His arrest in Tbilisi was later announced by Prime Minister Irakli Garibashvili and official videos showed him grinning broadly as police led him away.
“(Saakashvili) had better behave, otherwise, we will bring more charges,” Garibashvili said on Monday, responding to a letter the former president wrote in jail, in which he called on Melia to “go on a constant and much stronger attack” in the run-off votes.
Garibashvili said the municipal election “has finally demolished the destructive opposition”.
Georgia’s ombudswoman said the former president had declared a hunger strike in detention, saying his conviction and six-year jail sentence in 2018 were based on politically motivated charges.
Saakashvili had acquired Ukrainian citizenship and spent much of his time in exile in Ukraine, where his last position was head of the Executive Reform Committee. Ukrainian President Volodymyr Zelensky vowed he would do everything possible to ensure Saakashvili’s safe return to Ukraine. Georgia’s ambassador to Kyiv was summoned to the foreign ministry.
The flamboyant Saakashvili had also worked as governor of Odesa region under former Ukrainian President Petro Poroshenko. But the two fell out and he was deported from Ukraine – only to return and have his citizenship restored when Zelensky took over as president after defeating Poroshenko in a 2019 election.
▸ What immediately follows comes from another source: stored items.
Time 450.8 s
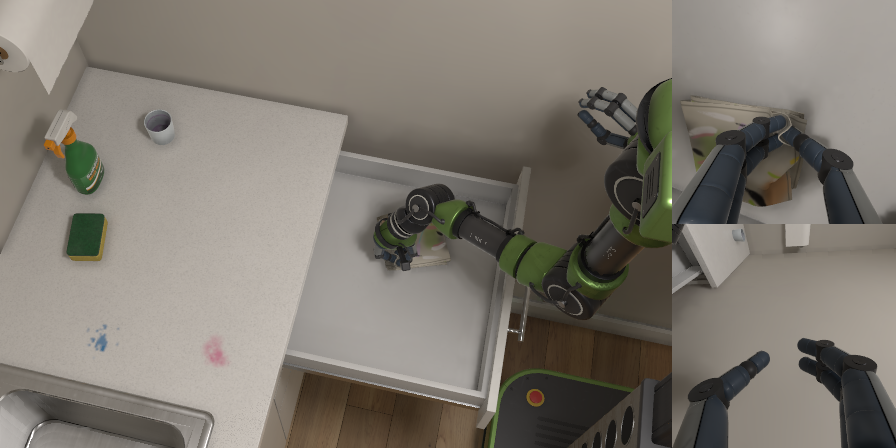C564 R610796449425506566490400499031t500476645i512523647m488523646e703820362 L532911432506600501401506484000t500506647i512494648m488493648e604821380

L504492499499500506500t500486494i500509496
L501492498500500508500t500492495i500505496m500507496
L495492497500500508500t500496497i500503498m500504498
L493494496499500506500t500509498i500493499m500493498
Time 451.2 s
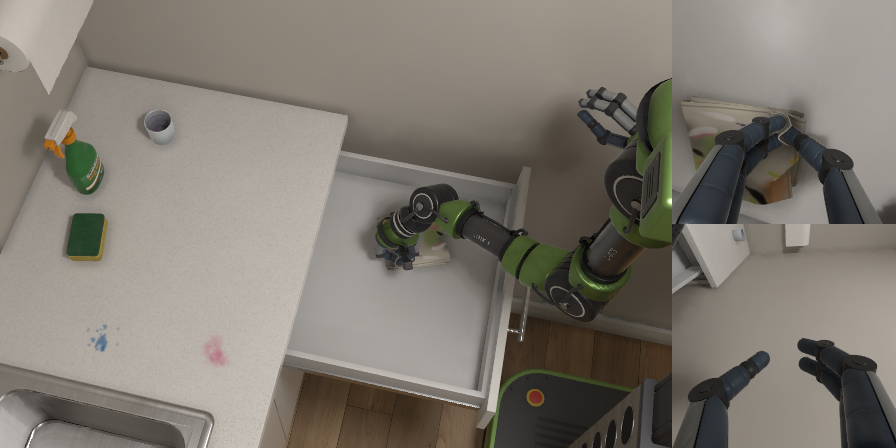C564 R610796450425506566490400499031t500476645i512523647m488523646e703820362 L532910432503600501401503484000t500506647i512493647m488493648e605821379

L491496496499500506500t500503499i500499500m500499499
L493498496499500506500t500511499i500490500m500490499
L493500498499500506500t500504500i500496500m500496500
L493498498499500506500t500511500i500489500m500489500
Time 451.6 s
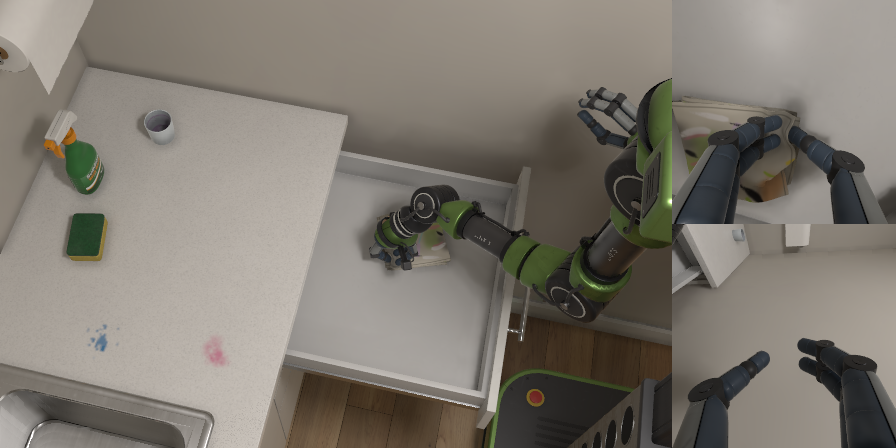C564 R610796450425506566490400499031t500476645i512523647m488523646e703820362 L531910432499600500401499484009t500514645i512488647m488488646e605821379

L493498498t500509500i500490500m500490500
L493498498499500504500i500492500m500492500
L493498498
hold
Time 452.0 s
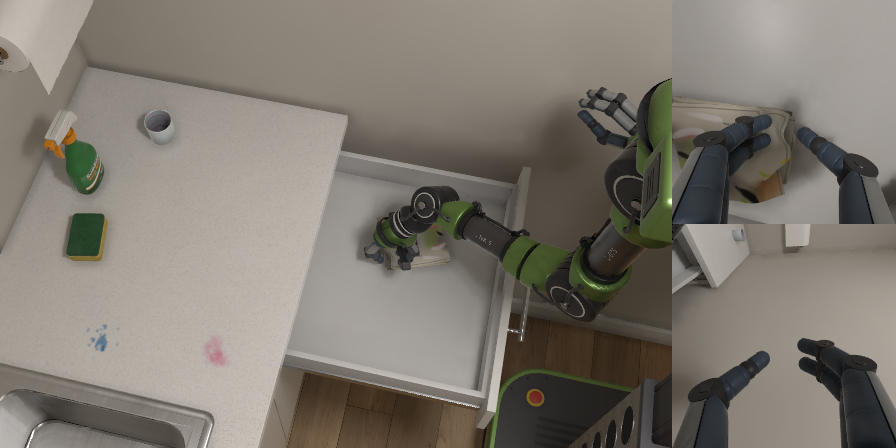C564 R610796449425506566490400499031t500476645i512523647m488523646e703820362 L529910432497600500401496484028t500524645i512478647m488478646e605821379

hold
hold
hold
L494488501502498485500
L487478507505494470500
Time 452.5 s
While in office, Saakashvili portrayed himself as a reformer, staging a high-profile cleanup of the police and tackling corruption. But he was accused of acting to choke the opposition and free speech. He was in office when Russian troops poured into Georgia in 2008, eventually entrenching the positions of separatists who have controlled the regions of Abkhazia and South Ossetia virtually since independence from Soviet rule in 1991.
Saakashvili left Georgia in 2013 after serving two terms as president. His UNM lost the 2012 parliamentary election to the Georgian Dream coalition founded by billionaire Bidzina Ivanishvili, who made his fortune in the 90s in Russia.
Ivanishvili said last January that he had quit politics for good, but opponents accused him of running the country of 3.7 million from behind the scenes since 2013, when he stepped down as a prime minister and shifting Georgia off a reform path and closer to Moscow. Georgia declares officially it wants to join the EU and NATO, but the current government supports closer ties with Moscow.